The debate over the debt ceiling is likely to be another flash point in the capital’s tumultuous negotiations over taxes and spending — even if lawmakers are able to pass a measure to avoid a series of deep spending cuts and sharp tax increases set to take effect at the end of the year.
President Obama has demanded that the debt limit be taken off the table as a negotiating point, but Republicans say it is an important piece of leverage needed to force spending cuts and restrain the growth of government. It was the debt-limit debate in the summer of 2011, when the nation came within days of default before a deal was struck, that led to the legislation that has helped create the year-end “fiscal cliff.”
How and whether the fiscal cliff is resolved will affect how much time the Treasury has in pushing back the date of default.

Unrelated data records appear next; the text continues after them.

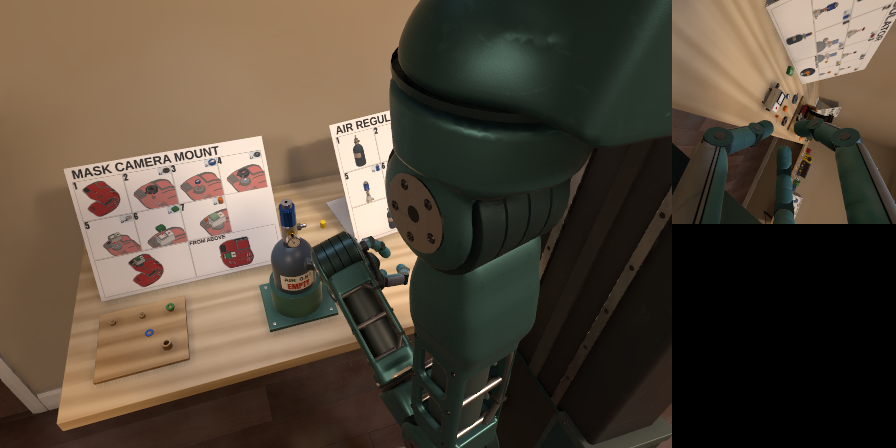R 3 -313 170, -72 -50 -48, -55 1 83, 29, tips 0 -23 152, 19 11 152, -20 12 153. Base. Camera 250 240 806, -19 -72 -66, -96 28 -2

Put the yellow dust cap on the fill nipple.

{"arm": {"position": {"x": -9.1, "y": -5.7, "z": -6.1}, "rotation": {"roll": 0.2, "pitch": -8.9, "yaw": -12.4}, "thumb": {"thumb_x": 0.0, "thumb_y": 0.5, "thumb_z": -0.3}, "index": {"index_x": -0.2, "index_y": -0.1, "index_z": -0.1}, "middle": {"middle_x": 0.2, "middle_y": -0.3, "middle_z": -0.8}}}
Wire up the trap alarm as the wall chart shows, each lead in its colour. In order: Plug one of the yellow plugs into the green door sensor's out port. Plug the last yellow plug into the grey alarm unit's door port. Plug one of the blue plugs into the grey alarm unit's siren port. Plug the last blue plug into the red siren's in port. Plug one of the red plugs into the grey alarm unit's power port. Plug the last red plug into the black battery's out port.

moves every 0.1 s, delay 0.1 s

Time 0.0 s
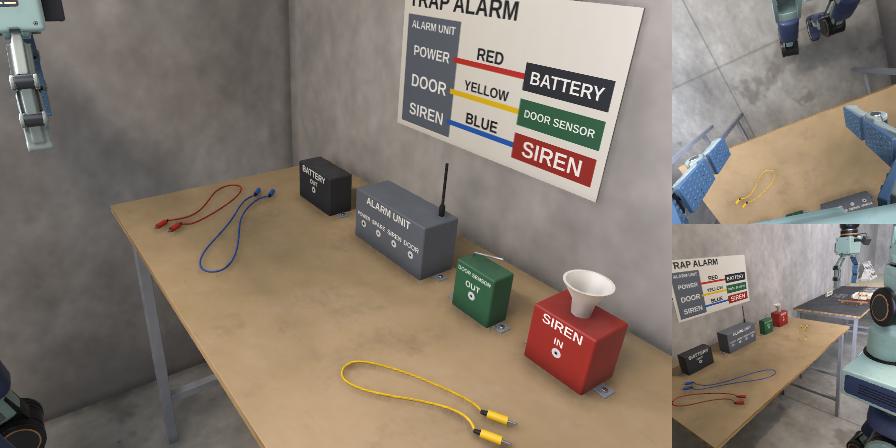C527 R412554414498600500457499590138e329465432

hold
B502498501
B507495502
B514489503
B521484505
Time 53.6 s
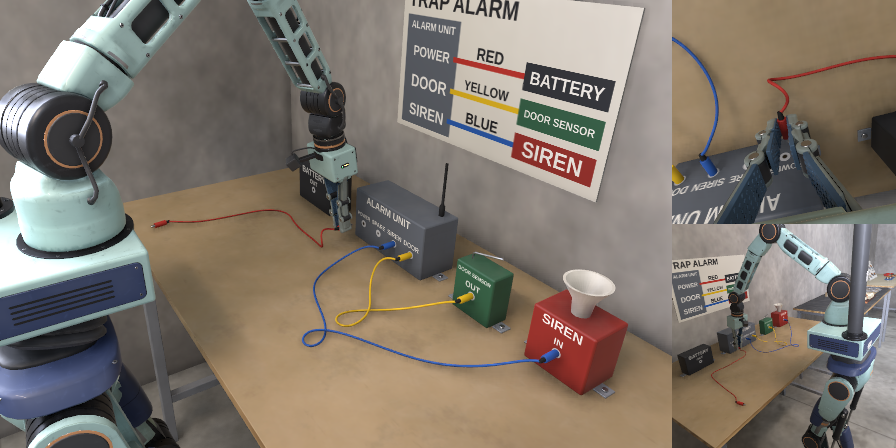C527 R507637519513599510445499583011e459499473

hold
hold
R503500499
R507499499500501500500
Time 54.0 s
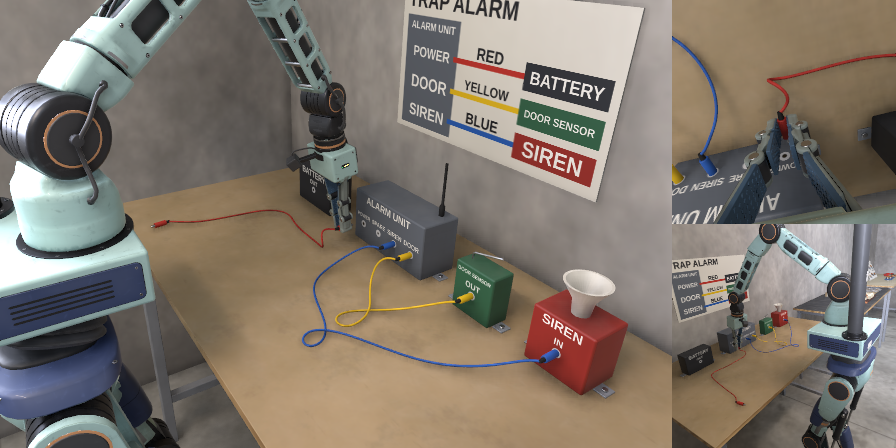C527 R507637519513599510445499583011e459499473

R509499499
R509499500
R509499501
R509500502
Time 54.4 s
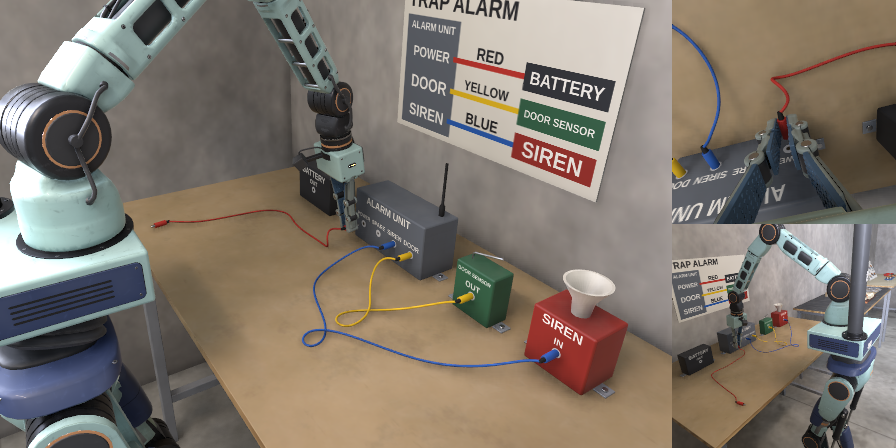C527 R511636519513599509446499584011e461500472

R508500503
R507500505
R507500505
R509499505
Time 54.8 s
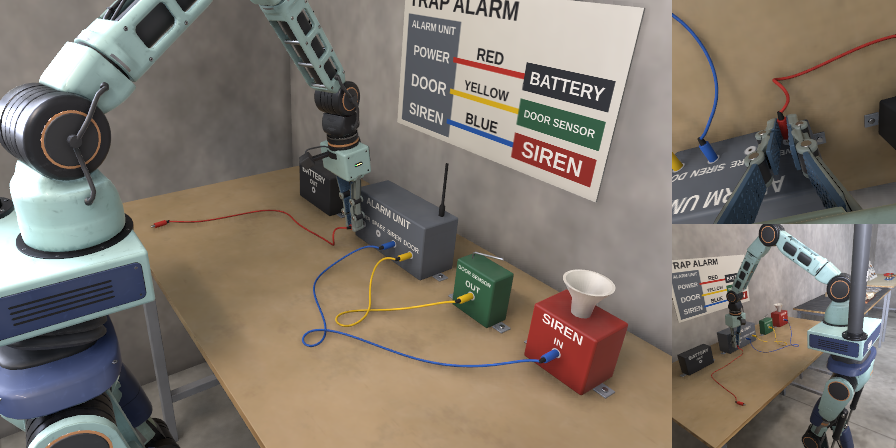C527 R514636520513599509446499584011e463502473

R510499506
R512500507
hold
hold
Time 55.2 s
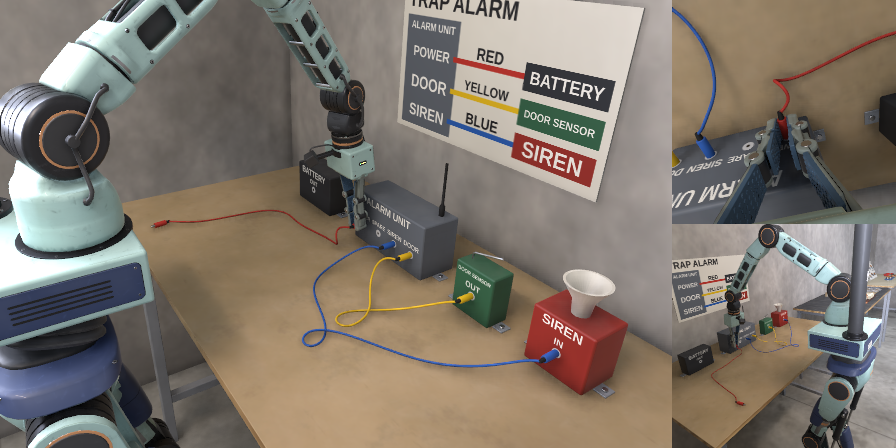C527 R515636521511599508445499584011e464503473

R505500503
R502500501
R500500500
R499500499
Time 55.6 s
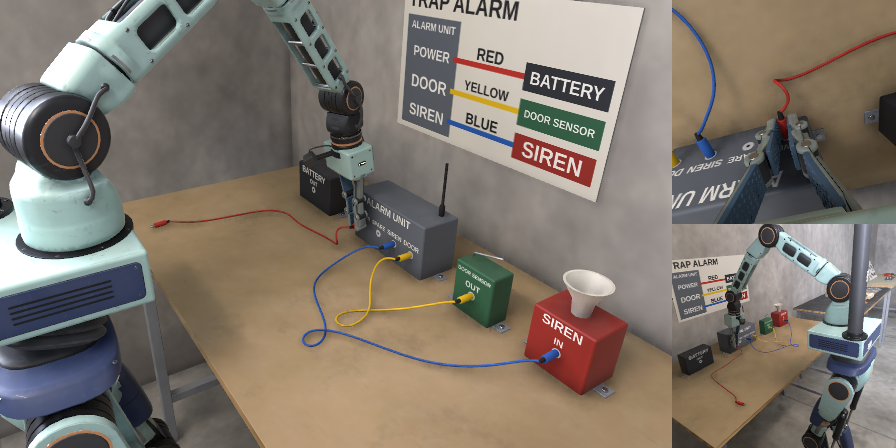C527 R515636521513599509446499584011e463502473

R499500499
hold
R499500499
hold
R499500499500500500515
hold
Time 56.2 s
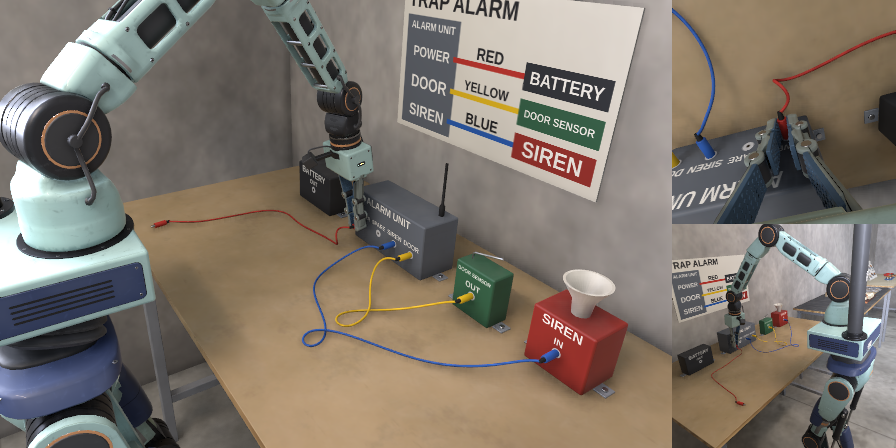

If the nation goes over the fiscal cliff, two forces will work against each other. Taxes would rise and spending would be cut, requiring less U.S. borrowing and potentially delaying default. Higher unemployment and a recession would also be likely, depressing tax receipts and requiring more borrowing.
In contrast to the fiscal cliff, defaulting on the debt would cause an immediate financial earthquake, probably causing intense volatility in the markets given the special role played by U.S. government debt.
The federal government borrows about $100 billion a month, and Geithner’s letter to Congress said undertaking “extraordinary measures” — as the Treasury did in 2011 — could create about $200 billion of room to continue borrowing.
“However,” he wrote to lawmakers, “given the significant uncertainty that now exists with regard to unresolved tax and spending policies for 2013, it is not possible to predict the effective duration of these measures.”
As part of these efforts, the Treasury will suspend on Friday a program that helps states and localities manage their borrowing, freeing up $4 billion to $17 billion to spend elsewhere.
Then, after Monday, Treasury can tap a range of federal funds that benefit government employees — most critically, the money-market fund in which many federal employees invest as part of their thrift savings plans. These efforts could create $185 billion in borrowing space.
Federal employees would be unaffected, as long as Congress ultimately raises the debt limit by the final deadline.
Finally, the Treasury can tap a fund used to buy and sell foreign currencies known as the exchange stabilization fund, which would open up about $23 billion in headroom.